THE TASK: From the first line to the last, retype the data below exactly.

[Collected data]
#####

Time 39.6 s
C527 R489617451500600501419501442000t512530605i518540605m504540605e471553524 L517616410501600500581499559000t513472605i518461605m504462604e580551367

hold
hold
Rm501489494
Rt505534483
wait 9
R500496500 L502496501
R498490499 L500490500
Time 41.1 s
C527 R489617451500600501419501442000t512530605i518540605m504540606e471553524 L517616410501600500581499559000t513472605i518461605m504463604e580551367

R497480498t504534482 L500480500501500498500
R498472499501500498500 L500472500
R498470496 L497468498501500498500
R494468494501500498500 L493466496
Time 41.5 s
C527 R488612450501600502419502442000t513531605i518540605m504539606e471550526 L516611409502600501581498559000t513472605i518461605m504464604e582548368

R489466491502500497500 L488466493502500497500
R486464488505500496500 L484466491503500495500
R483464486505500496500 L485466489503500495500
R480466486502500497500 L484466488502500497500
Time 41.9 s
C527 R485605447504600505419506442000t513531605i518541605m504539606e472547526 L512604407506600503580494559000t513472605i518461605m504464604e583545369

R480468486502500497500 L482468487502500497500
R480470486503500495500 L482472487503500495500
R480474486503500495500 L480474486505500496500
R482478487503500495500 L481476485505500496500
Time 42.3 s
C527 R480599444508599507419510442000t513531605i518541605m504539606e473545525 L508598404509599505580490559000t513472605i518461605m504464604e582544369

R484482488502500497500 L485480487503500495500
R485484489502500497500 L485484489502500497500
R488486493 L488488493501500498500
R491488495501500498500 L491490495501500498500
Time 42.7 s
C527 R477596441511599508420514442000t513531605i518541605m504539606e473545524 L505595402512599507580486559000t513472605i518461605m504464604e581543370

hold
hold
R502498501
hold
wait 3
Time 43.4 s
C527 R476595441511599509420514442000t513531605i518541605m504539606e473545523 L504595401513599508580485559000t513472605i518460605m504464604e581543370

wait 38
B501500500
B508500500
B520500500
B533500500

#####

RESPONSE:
Time 39.6 s
C527 R489617451500600501419501442000t512530605i518540605m504540605e471553524 L517616410501600500581499559000t513472605i518461605m504462604e580551367

hold
hold
Rm501489494
Rt505534483
wait 9
R500496500 L502496501
R498490499 L500490500
Time 41.1 s
C527 R489617451500600501419501442000t512530605i518540605m504540606e471553524 L517616410501600500581499559000t513472605i518461605m504463604e580551367

R497480498t504534482 L500480500501500498500
R498472499501500498500 L500472500
R498470496 L497468498501500498500
R494468494501500498500 L493466496
Time 41.5 s
C527 R488612450501600502419502442000t513531605i518540605m504539606e471550526 L516611409502600501581498559000t513472605i518461605m504464604e582548368

R489466491502500497500 L488466493502500497500
R486464488505500496500 L484466491503500495500
R483464486505500496500 L485466489503500495500
R480466486502500497500 L484466488502500497500
Time 41.9 s
C527 R485605447504600505419506442000t513531605i518541605m504539606e472547526 L512604407506600503580494559000t513472605i518461605m504464604e583545369

R480468486502500497500 L482468487502500497500
R480470486503500495500 L482472487503500495500
R480474486503500495500 L480474486505500496500
R482478487503500495500 L481476485505500496500
Time 42.3 s
C527 R480599444508599507419510442000t513531605i518541605m504539606e473545525 L508598404509599505580490559000t513472605i518461605m504464604e582544369

R484482488502500497500 L485480487503500495500
R485484489502500497500 L485484489502500497500
R488486493 L488488493501500498500
R491488495501500498500 L491490495501500498500
Time 42.7 s
C527 R477596441511599508420514442000t513531605i518541605m504539606e473545524 L505595402512599507580486559000t513472605i518461605m504464604e581543370

hold
hold
R502498501
hold
wait 3
Time 43.4 s
C527 R476595441511599509420514442000t513531605i518541605m504539606e473545523 L504595401513599508580485559000t513472605i518460605m504464604e581543370

wait 38
B501500500
B508500500
B520500500
B533500500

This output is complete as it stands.